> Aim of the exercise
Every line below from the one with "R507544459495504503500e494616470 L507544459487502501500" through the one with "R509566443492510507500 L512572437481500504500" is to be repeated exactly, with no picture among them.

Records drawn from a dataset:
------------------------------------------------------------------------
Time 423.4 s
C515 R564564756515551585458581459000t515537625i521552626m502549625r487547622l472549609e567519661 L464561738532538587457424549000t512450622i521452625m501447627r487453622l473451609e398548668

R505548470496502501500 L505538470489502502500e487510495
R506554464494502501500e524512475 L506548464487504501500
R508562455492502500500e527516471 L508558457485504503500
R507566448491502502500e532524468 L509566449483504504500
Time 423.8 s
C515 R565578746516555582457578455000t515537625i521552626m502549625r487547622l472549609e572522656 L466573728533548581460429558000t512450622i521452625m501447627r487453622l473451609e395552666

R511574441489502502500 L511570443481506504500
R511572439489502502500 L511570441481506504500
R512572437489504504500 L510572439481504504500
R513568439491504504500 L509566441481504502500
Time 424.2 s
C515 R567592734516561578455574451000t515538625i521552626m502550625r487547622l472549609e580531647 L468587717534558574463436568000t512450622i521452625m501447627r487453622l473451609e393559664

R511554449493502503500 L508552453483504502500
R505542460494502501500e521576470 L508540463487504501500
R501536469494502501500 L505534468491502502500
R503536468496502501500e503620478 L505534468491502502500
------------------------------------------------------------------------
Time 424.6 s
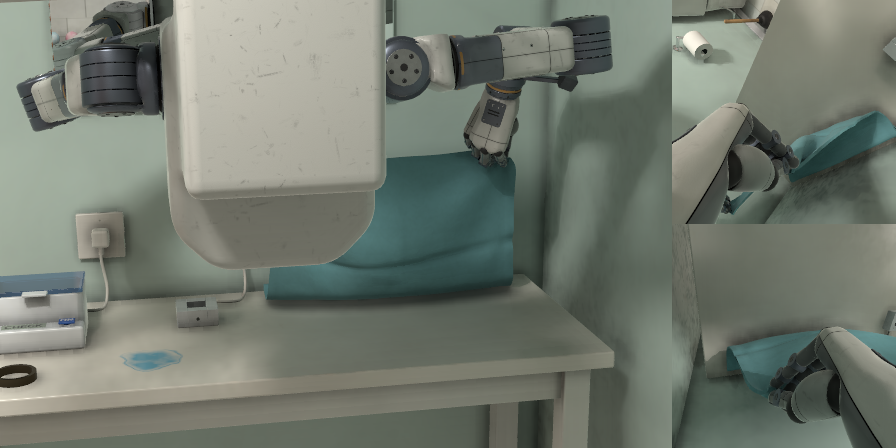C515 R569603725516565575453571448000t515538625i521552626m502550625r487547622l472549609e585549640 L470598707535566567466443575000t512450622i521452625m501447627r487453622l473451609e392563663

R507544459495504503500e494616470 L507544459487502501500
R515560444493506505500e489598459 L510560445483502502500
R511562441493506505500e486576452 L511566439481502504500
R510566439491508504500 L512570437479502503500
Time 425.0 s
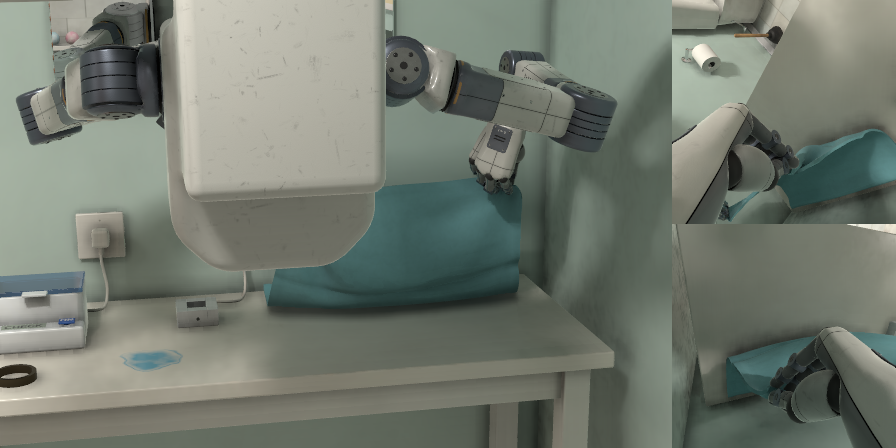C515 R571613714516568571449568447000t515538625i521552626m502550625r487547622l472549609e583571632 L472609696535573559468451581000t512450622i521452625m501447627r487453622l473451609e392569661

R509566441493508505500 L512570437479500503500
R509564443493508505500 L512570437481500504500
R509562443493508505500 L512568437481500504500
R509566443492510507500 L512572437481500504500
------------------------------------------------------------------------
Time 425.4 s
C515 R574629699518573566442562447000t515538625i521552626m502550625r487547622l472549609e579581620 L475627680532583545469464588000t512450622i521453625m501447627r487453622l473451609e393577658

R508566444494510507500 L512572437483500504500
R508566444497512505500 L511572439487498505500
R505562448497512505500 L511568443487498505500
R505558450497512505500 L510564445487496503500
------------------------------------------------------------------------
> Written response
R507544459495504503500e494616470 L507544459487502501500
R515560444493506505500e489598459 L510560445483502502500
R511562441493506505500e486576452 L511566439481502504500
R510566439491508504500 L512570437479502503500
Time 425.0 s
C515 R571613714516568571449568447000t515538625i521552626m502550625r487547622l472549609e583571632 L472609696535573559468451581000t512450622i521452625m501447627r487453622l473451609e392569661

R509566441493508505500 L512570437479500503500
R509564443493508505500 L512570437481500504500
R509562443493508505500 L512568437481500504500
R509566443492510507500 L512572437481500504500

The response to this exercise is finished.